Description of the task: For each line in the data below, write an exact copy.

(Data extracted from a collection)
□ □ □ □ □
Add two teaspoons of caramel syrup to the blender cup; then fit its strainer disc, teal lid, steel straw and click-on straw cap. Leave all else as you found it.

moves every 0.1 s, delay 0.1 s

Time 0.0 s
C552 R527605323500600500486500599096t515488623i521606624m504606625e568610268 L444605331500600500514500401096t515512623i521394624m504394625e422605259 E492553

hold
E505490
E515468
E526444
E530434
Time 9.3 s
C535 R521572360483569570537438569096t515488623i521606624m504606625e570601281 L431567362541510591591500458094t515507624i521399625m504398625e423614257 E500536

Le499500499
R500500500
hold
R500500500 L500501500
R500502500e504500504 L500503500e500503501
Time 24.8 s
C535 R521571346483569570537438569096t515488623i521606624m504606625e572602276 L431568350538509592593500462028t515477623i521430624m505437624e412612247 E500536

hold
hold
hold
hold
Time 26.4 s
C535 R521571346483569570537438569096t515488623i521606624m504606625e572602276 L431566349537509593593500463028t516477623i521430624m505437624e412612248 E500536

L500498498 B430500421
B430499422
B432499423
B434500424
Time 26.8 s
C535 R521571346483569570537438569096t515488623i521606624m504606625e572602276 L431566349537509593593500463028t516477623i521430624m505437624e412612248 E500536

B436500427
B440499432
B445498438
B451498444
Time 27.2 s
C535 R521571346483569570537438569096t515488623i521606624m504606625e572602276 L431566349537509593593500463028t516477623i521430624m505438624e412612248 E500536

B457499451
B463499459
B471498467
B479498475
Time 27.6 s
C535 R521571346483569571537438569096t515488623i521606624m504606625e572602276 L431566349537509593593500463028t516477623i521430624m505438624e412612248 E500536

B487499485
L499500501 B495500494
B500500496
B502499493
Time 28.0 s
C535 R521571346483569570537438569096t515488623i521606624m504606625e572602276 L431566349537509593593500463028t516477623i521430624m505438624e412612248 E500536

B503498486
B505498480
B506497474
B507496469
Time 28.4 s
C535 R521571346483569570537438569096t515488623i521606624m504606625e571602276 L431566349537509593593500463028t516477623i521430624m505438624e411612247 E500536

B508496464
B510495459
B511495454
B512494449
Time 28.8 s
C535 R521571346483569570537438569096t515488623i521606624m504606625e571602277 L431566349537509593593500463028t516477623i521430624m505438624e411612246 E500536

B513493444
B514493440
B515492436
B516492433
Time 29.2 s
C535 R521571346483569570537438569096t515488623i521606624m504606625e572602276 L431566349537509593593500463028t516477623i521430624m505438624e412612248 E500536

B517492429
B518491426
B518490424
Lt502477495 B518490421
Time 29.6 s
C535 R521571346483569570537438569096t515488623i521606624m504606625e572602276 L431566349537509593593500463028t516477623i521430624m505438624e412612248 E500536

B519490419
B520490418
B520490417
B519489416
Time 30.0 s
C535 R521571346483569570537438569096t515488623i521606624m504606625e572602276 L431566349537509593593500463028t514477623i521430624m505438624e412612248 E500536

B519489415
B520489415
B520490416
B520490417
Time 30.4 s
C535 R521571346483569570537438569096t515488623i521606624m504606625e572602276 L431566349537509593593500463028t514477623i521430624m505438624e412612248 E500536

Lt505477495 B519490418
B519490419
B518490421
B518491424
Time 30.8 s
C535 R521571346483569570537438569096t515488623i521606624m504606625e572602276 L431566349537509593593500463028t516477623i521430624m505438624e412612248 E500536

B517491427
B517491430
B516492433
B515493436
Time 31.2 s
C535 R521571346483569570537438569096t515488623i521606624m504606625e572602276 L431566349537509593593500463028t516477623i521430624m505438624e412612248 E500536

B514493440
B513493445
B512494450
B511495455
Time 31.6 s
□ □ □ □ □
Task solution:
Add two teaspoons of caramel syrup to the blender cup; then fit its strainer disc, teal lid, steel straw and click-on straw cap. Leave all else as you found it.

moves every 0.1 s, delay 0.1 s

Time 0.0 s
C552 R527605323500600500486500599096t515488623i521606624m504606625e568610268 L444605331500600500514500401096t515512623i521394624m504394625e422605259 E492553

hold
E505490
E515468
E526444
E530434
Time 9.3 s
C535 R521572360483569570537438569096t515488623i521606624m504606625e570601281 L431567362541510591591500458094t515507624i521399625m504398625e423614257 E500536

Le499500499
R500500500
hold
R500500500 L500501500
R500502500e504500504 L500503500e500503501
Time 24.8 s
C535 R521571346483569570537438569096t515488623i521606624m504606625e572602276 L431568350538509592593500462028t515477623i521430624m505437624e412612247 E500536

hold
hold
hold
hold
Time 26.4 s
C535 R521571346483569570537438569096t515488623i521606624m504606625e572602276 L431566349537509593593500463028t516477623i521430624m505437624e412612248 E500536

L500498498 B430500421
B430499422
B432499423
B434500424
Time 26.8 s
C535 R521571346483569570537438569096t515488623i521606624m504606625e572602276 L431566349537509593593500463028t516477623i521430624m505437624e412612248 E500536

B436500427
B440499432
B445498438
B451498444
Time 27.2 s
C535 R521571346483569570537438569096t515488623i521606624m504606625e572602276 L431566349537509593593500463028t516477623i521430624m505438624e412612248 E500536

B457499451
B463499459
B471498467
B479498475
Time 27.6 s
C535 R521571346483569571537438569096t515488623i521606624m504606625e572602276 L431566349537509593593500463028t516477623i521430624m505438624e412612248 E500536

B487499485
L499500501 B495500494
B500500496
B502499493
Time 28.0 s
C535 R521571346483569570537438569096t515488623i521606624m504606625e572602276 L431566349537509593593500463028t516477623i521430624m505438624e412612248 E500536

B503498486
B505498480
B506497474
B507496469
Time 28.4 s
C535 R521571346483569570537438569096t515488623i521606624m504606625e571602276 L431566349537509593593500463028t516477623i521430624m505438624e411612247 E500536

B508496464
B510495459
B511495454
B512494449
Time 28.8 s
C535 R521571346483569570537438569096t515488623i521606624m504606625e571602277 L431566349537509593593500463028t516477623i521430624m505438624e411612246 E500536

B513493444
B514493440
B515492436
B516492433
Time 29.2 s
C535 R521571346483569570537438569096t515488623i521606624m504606625e572602276 L431566349537509593593500463028t516477623i521430624m505438624e412612248 E500536

B517492429
B518491426
B518490424
Lt502477495 B518490421
Time 29.6 s
C535 R521571346483569570537438569096t515488623i521606624m504606625e572602276 L431566349537509593593500463028t516477623i521430624m505438624e412612248 E500536

B519490419
B520490418
B520490417
B519489416
Time 30.0 s
C535 R521571346483569570537438569096t515488623i521606624m504606625e572602276 L431566349537509593593500463028t514477623i521430624m505438624e412612248 E500536

B519489415
B520489415
B520490416
B520490417
Time 30.4 s
C535 R521571346483569570537438569096t515488623i521606624m504606625e572602276 L431566349537509593593500463028t514477623i521430624m505438624e412612248 E500536

Lt505477495 B519490418
B519490419
B518490421
B518491424
Time 30.8 s
C535 R521571346483569570537438569096t515488623i521606624m504606625e572602276 L431566349537509593593500463028t516477623i521430624m505438624e412612248 E500536

B517491427
B517491430
B516492433
B515493436
Time 31.2 s
C535 R521571346483569570537438569096t515488623i521606624m504606625e572602276 L431566349537509593593500463028t516477623i521430624m505438624e412612248 E500536

B514493440
B513493445
B512494450
B511495455
Time 31.6 s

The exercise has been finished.